The predicted results in Table 3 show that the invention allows a reactor to be operated with reduced amounts of fines in the reactor. As shown above, the invention can produce a cumulative weight of fines (such as cumulative weight of particles having a size of 44 microns or less) of 7% or less, or 6% or less, or 5% or less. In other embodiments, the invention can produce a cumulative weight of fines of 4% or less, or 3% or less, or 2% or less, based on total weight of solids in the reactor. In still another embodiment, the invention can produce a cumulative weight of particles less than 20 microns in size of 0.05% or less, or 0.04% or less, 0.03% or less, or 0.02% or less.

Table 4 shows the overall solids losses predicted for each of the cases. In each case, the weight of catalyst particles entering the initial separator is 49,226,381 lb/hr. As shown in Table 4, catalyst losses from the reactor are reduced in Cases B and C, where at least the first (primary) cyclone separator was operated at a lower inlet velocity according to the invention. The calculated overall solid loss rate for Case A was 339 lb/hr. The configuration in Case B produced a solids loss rate of 180 lb/hr, a reduction in solids losses by 47% compared to the Case A configuration. Case C further reduced solids (catalyst) losses by roughly 60% as compared with Case A. The estimated overall solids loss rate for Case C was 135 lb/hr. Table 4 demonstrates that by reducing the number of particles with a size under 44 μm (or alternatively the number under 50 μm, 40 μm, 30 μm, or 20 μm) as shown in Table 3, the invention reduces the amount of particle losses.

TABLE 4 Solids (Catalyst) Losses, lb/hr Case A Case B Case C Reactor Losses 317.6 160.9 123.2 Regenerator Losses 31.2 18.9 12.0 Total 338.8 179.8 135.2 Losses relative 0.0007 wt % 0.0004 wt % 0.0003 wt % to amount of catalyst entering initial separator

As shown in Table 4, one way to characterize the loss of particles within the cyclone separators is in relation to the total weight of particles passing through the initial separation stage. By reducing the amount of fines present in a reaction system, the invention can provide a reduction in the amount of catalyst lost during operation of a reactor. In an embodiment, 0.0005 wt % or less of the particles entering an initial separator are lost from the reactor. In another embodiment, the invention allows solid particles to be retained so that 0.0004 wt % or less of the particles entering an initial separator are lost from the reactor. In still another embodiment, 0.0003 wt % or less of the particles entering an initial separator are lost from the reactor. In yet another embodiment, 0.0002 wt % or less of the particles entering an initial separator are lost from the reactor.

VIII. Quench System

In an embodiment where the reactor system is used for conversion of oxygenates (such as methanol) to olefins, recovery of fines can be further enhanced by use of an electrostatic precipitator or filter prior to condensation of the product olefin. In an oxygenate to olefin reaction, the product stream is composed primarily of water, olefins, and the oxygenate feedstock. Conventionally, water has the highest boiling point of these components.

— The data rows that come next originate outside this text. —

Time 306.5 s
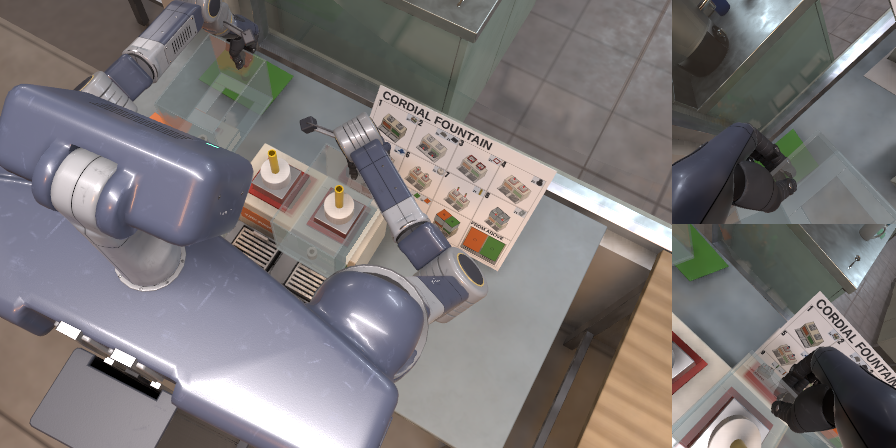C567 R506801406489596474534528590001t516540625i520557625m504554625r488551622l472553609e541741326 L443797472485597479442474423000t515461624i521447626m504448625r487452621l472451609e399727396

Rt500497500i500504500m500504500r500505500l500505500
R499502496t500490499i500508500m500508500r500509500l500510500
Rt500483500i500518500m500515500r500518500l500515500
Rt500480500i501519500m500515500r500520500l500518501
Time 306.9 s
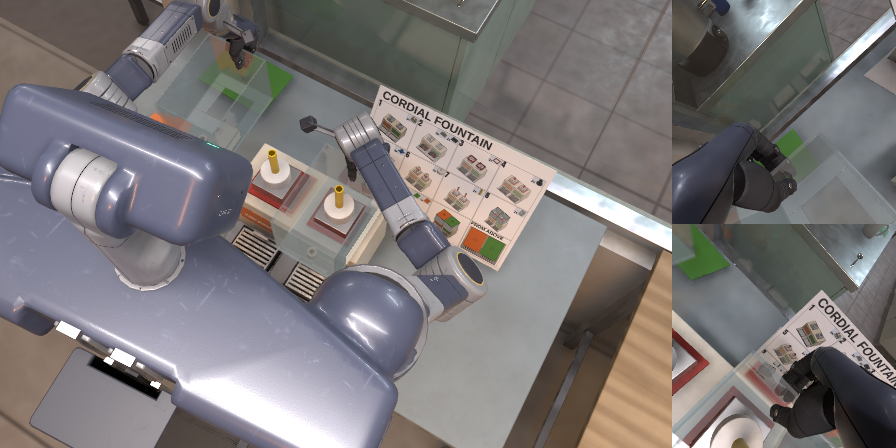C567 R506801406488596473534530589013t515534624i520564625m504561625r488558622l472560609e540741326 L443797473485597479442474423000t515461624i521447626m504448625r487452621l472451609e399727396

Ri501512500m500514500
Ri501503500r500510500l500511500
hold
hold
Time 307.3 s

Electrostatic precipitators can remove small particles from a gas stream with high efficiency. The restrictions on using electrostatic precipitators are that the temperature must be kept below 800° F. while avoiding condensation of liquid products in the precipitator.

At temperatures above 250° F., water will stay in the gas phase. As water is typically the highest boiling point component in the reactor effluent, this provides a temperature window in which an electrostatic precipitator can be operated. In this invention, the product output stream of an oxygenate-to-olefin reaction is cooled to about 250° F. to 800° F. Preferably the product output stream is cooled to below 500° F. The output stream is then passed through a precipitator or filter such as an electrostatic precipitator, a baghouse, or a ceramic, metallic, or fabric filter. This separates out any remaining particles in the output stream from the desired product gases. The output stream is then passed to a traditional quench system for separation of the desired output gases from any water contained in the output stream. A portion of the particles collected by the precipitator or filter may be returned to the reactor vessel for further processing. This invention allows the remaining solids to be collected in a dry state, thus avoiding the need to separate the particles from one or more liquids formed after quenching of the product output stream.

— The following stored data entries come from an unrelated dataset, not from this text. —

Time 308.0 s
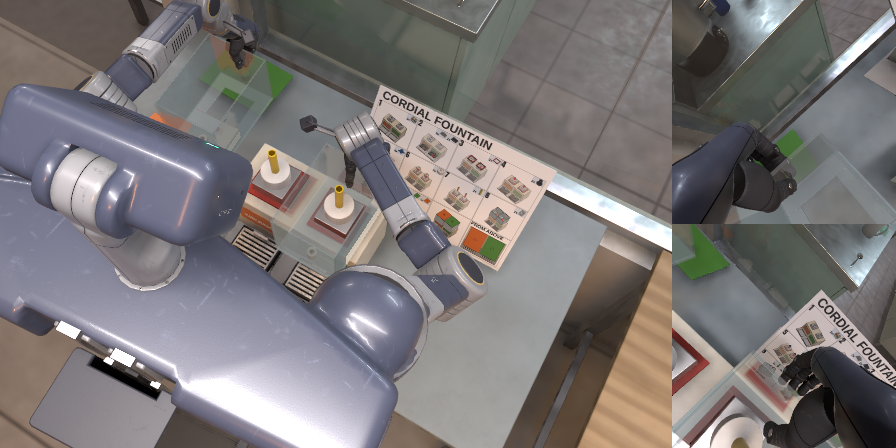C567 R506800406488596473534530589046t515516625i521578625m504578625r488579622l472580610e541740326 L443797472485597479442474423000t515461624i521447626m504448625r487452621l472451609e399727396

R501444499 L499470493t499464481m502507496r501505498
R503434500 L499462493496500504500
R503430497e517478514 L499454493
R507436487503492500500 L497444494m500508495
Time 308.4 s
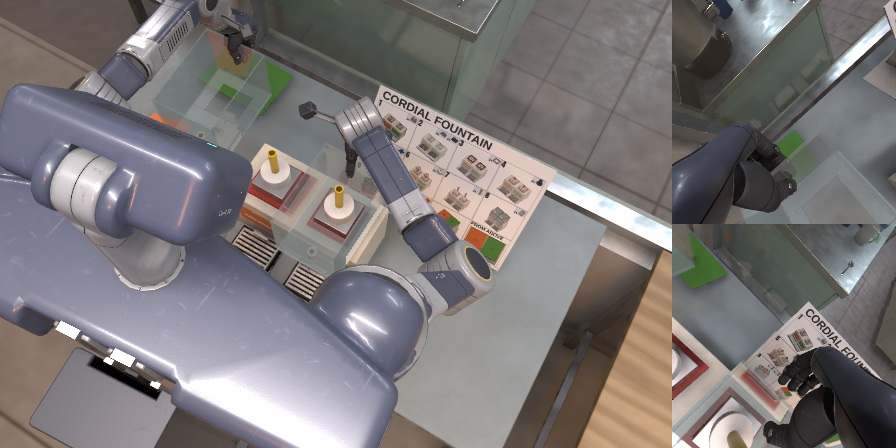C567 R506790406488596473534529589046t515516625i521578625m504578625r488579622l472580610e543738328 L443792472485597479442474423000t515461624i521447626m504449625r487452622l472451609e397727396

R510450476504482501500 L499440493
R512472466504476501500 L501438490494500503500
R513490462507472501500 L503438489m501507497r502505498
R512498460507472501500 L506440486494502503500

In an embodiment of this invention, after contacting the oxygenate feedstock with the oxygenate conversion catalyst, the oxygenate conversion reaction product is cooled to between about 250° F. and about 800° F. Preferably, the reaction product is cooled to between about 250° F. and about 500° F. The conversion reaction product is then passed through a precipitator or filter such as an electrostatic precipitator, a baghouse, or a ceramic, metallic, or fabric filter to remove solid particles from the product stream. The oxygenate conversion reaction product effluent comprising olefin products and water is then quenched by any suitable method, such as contacting a suitable quench medium in a quench tower without first going through a product fractionation step. Alternatively, the product effluent may be used to provide heat directly to the oxygenate feedstock. The temperature and the heat content of the product effluent are reduced to intermediate levels afterwards. The product effluent at this lower temperature and lower heat content is sent to the quench tower for direct quenching.

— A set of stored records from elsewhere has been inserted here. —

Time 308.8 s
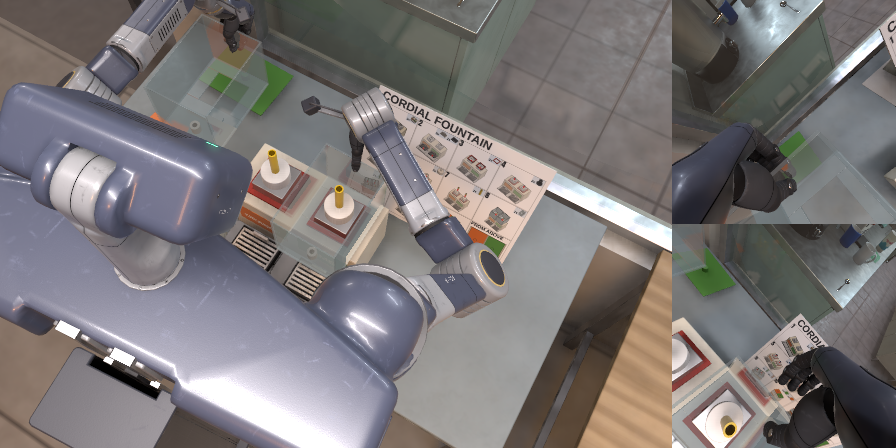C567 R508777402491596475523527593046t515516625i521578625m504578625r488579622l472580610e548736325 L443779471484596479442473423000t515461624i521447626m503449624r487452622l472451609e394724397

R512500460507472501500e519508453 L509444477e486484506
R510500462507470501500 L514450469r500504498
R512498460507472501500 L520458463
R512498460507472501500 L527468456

The compounds in the effluent stream which are gaseous under the quenching conditions are separated from the quench tower as a light product fraction for olefin product recovery and purification. The light product fraction conventionally comprises light olefins, dimethyl ether, methane, CO, CO2, ethane, propane, and other minor components such as water and unreacted oxygenate feedstock. The compounds in the effluent stream which are liquid under quenching conditions, are separated from the quench tower as a heavy product fraction for heat recovery, and possible division into several fractions and separation of the quench medium. The heavy product fraction comprises byproduct water, a portion of the unreacted oxygenate feedstock (except those oxygenates that are gases under quenching conditions), a small portion of the oxygenate conversion byproducts, particularly heavy hydrocarbons (C5+), and usually the bulk of the quench medium.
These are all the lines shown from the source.